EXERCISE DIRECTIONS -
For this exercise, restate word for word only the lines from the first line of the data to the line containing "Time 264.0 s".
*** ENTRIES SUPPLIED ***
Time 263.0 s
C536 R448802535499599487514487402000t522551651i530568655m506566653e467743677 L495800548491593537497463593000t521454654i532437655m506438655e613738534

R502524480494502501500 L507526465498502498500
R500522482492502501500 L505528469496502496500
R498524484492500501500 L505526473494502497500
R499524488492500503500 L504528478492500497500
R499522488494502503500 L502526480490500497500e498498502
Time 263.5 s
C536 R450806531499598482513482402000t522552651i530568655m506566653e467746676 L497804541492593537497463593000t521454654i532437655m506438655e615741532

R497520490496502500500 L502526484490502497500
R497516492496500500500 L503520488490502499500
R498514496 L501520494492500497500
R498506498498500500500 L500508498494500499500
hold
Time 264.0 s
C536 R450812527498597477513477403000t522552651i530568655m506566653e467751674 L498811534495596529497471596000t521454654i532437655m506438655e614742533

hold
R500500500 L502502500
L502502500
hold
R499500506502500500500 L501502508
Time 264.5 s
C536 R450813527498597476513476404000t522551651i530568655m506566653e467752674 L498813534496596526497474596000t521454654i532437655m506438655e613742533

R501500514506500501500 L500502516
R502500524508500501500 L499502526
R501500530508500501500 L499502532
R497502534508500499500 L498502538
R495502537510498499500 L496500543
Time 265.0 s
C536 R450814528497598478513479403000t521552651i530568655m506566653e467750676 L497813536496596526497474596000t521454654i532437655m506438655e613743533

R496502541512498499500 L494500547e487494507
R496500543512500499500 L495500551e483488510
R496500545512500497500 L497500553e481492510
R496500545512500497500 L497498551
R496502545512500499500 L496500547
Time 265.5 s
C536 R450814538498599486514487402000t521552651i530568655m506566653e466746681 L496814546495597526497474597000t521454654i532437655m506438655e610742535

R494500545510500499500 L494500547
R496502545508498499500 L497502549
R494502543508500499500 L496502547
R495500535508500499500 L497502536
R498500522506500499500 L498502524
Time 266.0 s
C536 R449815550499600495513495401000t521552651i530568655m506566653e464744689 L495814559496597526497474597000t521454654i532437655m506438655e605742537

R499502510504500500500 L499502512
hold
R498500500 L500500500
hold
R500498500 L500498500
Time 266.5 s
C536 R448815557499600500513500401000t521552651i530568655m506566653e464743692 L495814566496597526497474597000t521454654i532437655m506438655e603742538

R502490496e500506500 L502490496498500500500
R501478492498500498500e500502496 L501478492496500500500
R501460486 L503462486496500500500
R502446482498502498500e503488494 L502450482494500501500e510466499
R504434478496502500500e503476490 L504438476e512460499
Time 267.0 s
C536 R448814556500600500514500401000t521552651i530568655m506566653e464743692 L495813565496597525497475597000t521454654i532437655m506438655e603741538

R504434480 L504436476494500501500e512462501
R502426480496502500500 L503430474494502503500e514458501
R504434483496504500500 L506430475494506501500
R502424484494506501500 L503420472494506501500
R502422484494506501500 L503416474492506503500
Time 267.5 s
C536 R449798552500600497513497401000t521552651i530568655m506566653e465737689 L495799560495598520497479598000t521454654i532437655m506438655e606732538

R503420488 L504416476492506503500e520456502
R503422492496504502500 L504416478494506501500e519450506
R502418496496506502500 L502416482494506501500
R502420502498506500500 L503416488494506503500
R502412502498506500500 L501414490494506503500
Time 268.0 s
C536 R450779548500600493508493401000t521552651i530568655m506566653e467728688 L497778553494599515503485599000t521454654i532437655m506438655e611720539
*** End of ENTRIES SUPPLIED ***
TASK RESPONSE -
Time 263.0 s
C536 R448802535499599487514487402000t522551651i530568655m506566653e467743677 L495800548491593537497463593000t521454654i532437655m506438655e613738534

R502524480494502501500 L507526465498502498500
R500522482492502501500 L505528469496502496500
R498524484492500501500 L505526473494502497500
R499524488492500503500 L504528478492500497500
R499522488494502503500 L502526480490500497500e498498502
Time 263.5 s
C536 R450806531499598482513482402000t522552651i530568655m506566653e467746676 L497804541492593537497463593000t521454654i532437655m506438655e615741532

R497520490496502500500 L502526484490502497500
R497516492496500500500 L503520488490502499500
R498514496 L501520494492500497500
R498506498498500500500 L500508498494500499500
hold
Time 264.0 s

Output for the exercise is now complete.